– А как они выглядели?
– Как и он, – говорит Марк, тыча большим пальцем куда-то через плечо. Я оборачиваюсь – на улице пусто. Мне требуется несколько мгновений, чтобы понять:
– Ты о том типе, что не выпускал меня?
– Да, о нем.
– Сильно похож?
– Не уверен. Я его еле-еле рассмотрел. Он скорчил рожу!
Я решил не спрашивать, какого рода рожу, несмотря на внезапный иррациональный страх того, что Марк действительно видел охранника. Мысль подтакивает меня еще раз убедиться в том, что улица все еще пуста.
– Этот клоун идет за нами? – спрашивает Марк.
– Я никого не вижу, – я делаю все, что в моих силах, чтобы этими словами закрыть тему, но все же не сдерживаюсь и добавляю: – Знаешь, хватит с меня пока клоунов.
– Клоунов? Ты же не о Табби?
– И его с меня пока хватит.
Весь оставшийся путь до станции Марк молчит. Выпуклые зеркала у турникетов раздувают его лицо, на котором – не то недоверие, не то упрек; понять трудно, коль скоро он не произносит ни слова.
Когда мы спускаемся на платформу, в дальнем конце которой несколько подвыпивших гуляк, явно с какой-то вечеринки, водят шаткий-валкий хоровод и раздувают «тещины языки», его молчание вынуждает меня сказать:
– Когда я говорил о клоунах, я думал о цирке.

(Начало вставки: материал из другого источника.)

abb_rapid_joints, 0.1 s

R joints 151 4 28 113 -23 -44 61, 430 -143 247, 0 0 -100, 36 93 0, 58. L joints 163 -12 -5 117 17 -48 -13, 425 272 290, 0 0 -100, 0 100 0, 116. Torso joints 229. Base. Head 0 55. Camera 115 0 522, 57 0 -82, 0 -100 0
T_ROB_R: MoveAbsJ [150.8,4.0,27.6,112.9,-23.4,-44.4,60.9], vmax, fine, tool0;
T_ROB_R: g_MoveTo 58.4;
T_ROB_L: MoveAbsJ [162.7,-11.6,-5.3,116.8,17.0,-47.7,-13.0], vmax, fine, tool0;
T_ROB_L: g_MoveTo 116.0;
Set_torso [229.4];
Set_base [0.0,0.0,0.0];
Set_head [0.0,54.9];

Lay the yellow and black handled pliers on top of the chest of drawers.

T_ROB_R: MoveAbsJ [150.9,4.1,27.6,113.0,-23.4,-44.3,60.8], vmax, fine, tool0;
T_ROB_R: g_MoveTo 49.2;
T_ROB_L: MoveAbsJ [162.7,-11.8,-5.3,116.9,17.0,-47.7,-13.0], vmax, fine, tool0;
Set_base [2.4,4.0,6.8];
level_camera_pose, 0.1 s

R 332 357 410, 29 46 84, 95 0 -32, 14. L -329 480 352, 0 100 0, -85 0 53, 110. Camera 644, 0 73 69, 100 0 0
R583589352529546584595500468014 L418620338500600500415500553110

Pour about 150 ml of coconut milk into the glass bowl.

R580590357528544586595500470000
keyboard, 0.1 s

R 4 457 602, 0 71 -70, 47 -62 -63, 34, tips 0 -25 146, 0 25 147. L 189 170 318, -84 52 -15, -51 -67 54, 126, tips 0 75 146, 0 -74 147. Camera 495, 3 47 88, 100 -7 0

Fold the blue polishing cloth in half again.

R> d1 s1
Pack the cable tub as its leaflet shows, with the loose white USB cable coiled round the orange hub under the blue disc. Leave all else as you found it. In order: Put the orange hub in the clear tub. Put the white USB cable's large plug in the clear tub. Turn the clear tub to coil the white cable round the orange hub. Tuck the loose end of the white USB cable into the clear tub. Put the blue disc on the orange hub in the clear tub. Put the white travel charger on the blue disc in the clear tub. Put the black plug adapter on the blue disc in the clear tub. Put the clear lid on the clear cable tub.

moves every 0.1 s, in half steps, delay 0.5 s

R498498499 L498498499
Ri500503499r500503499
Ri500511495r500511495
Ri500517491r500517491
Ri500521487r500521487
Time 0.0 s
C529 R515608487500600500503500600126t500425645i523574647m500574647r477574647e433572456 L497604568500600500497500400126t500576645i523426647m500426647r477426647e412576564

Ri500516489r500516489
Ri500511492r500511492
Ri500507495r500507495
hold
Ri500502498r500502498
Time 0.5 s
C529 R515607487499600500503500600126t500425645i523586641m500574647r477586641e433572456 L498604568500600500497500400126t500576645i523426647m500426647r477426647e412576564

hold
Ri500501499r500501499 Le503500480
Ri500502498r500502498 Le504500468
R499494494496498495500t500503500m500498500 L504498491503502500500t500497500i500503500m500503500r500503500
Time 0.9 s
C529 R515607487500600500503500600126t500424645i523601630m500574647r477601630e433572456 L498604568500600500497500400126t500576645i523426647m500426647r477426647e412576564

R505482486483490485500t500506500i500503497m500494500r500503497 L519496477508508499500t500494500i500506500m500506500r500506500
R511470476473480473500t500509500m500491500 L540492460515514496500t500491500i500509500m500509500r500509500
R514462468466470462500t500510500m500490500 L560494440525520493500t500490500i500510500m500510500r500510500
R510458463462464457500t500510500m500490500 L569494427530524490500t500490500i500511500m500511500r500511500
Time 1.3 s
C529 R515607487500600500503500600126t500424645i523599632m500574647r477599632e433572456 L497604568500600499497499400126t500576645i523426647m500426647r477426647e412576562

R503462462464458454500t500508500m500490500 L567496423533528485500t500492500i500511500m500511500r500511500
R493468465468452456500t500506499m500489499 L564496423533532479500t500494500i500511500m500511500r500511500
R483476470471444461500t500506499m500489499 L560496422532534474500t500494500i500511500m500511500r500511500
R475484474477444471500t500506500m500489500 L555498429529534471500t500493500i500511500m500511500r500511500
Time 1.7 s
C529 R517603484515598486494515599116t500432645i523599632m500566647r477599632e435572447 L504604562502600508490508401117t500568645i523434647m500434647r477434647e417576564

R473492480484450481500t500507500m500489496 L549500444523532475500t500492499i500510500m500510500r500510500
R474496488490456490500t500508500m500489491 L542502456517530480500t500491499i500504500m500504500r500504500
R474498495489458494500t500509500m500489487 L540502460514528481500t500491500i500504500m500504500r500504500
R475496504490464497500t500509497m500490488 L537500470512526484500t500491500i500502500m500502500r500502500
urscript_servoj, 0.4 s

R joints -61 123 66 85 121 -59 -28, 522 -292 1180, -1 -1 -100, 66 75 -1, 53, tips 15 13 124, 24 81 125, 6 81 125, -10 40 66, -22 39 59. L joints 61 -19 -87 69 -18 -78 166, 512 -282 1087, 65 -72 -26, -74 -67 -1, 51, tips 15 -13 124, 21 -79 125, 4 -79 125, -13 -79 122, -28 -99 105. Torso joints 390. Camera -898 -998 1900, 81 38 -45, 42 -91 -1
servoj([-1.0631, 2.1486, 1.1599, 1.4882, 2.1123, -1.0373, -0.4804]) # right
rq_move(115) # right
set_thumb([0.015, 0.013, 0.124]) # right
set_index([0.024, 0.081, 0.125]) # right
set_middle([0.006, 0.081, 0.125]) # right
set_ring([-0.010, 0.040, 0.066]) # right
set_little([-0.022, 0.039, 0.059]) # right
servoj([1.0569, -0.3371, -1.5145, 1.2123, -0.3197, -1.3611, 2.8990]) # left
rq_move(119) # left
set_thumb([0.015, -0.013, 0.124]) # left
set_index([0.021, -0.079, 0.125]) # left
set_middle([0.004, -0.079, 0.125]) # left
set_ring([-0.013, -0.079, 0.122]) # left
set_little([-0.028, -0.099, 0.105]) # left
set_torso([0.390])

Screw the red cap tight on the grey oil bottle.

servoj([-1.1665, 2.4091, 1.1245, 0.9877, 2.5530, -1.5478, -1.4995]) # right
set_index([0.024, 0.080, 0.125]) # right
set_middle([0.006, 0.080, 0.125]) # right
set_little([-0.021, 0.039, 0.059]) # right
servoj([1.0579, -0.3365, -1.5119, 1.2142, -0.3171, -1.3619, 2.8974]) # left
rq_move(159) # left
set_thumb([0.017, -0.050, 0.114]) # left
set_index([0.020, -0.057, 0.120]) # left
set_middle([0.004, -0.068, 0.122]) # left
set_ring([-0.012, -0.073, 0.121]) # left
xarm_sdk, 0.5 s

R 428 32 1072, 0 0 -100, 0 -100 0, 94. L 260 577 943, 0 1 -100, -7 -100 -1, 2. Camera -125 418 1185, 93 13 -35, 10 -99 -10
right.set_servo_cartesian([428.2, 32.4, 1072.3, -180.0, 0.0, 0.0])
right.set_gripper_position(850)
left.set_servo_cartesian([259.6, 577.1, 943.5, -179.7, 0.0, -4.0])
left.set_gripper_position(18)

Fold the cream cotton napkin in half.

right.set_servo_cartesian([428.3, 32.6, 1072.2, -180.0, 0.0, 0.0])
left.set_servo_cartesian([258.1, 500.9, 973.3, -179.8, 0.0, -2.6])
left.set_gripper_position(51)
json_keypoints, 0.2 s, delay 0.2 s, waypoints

– Приехал цирк? Мы пойдем?
– Тебе так понравилось увиденное, что ты хочешь больше?
– А ты разве нет?
– Мне хорошо и так.
Теперь не остается сомнений в том, что выражение его лица – недоверчиво-сердитое.
– А я думал, тебе нравится Табби!
– Не понимаю, как он со всем этим связан.
– Очень просто. – Марк издает неуверенный смешок. Аккомпанементом его словам служат дудящие звуки и бумажный шелест «тещиных языков». – Он – это то, что мы видели.
– Ты про его фильмы?
Когда Марк кивает, смеюсь и я.
– Прости. Я почему-то подумал, что ты говоришь про то представление в цирке.
– Почему? Я же совсем не то имел в виду.
– В чем-то он похож на тех клоунов, не находишь?
– Ну, не знаю даже. – Марк снова хихикает. – Мы же так на них и не посмотрели.
– В смыслеле? Ты этото о чем?
Я не могу сказать, поражен ли он вопросами – или тем, что я выговариваю гораздо больше слогов, чем нужно.
– Ну ты даешь, Саймон! Мы же так туда и не попали.
Он явно разыгрывает очередную шутку, но у меня это, на удивление, не вызывает недовольства.
– Почему же – не попали?
Он улыбается мне так, будто это я сейчас над ним подшучиваю.
– Мы исходили тогда весь парк, как какой-нибудь лабиринт. Цирка нигде не было. Потом позвонила мама и подобрала нас.
Я чувствую, будто все кругом – широкая улыбка Марка, необъятное холодное дыхание приближающегося поезда, раскачивающиеся в хороводе гуляки, плюющиеся «тещиными языками» словно в попытке изобразить лягушек – вот-вот исчезнет. Как мираж, который уже не выдерживает собственного притворства. Я хватаюсь за память – как за соломинку, способную меня спасти.
– Погоди-ка, Марк. Она же спросила тебя тогда, понравилось ли тебе. И ты ответил: «Да, было смешно».
– Да, так и было. Но я говорил про фильм. Фильм с Табби.
– Вот как, – мои слова уносит поток воздуха, мчащийся впереди поезда. Из-за грохота колес я и сам их едва слышу. Бездумно следую за Марком в вагон. Пока он сидит напротив, я все жду, что он начнет широко улыбаться – ага, Саймон, старик, славно я тебя разыграл? – но натыкаюсь лишь на его не по-детски обеспокоенный взгляд.
– Ты же шутил сейчас, когда говорил о цирке, правда?
– Да. Просто пошутил, – сказав это, я задаюсь вопросом, кто же из нас кого обманывает. Или мы оба – лишь пленники чьей-то хохмы? Кто же тогда здесь главный шутник? Гуляки машут нам вослед – дудит и хлопает нестройный хор бумажных язычков. – Ладно.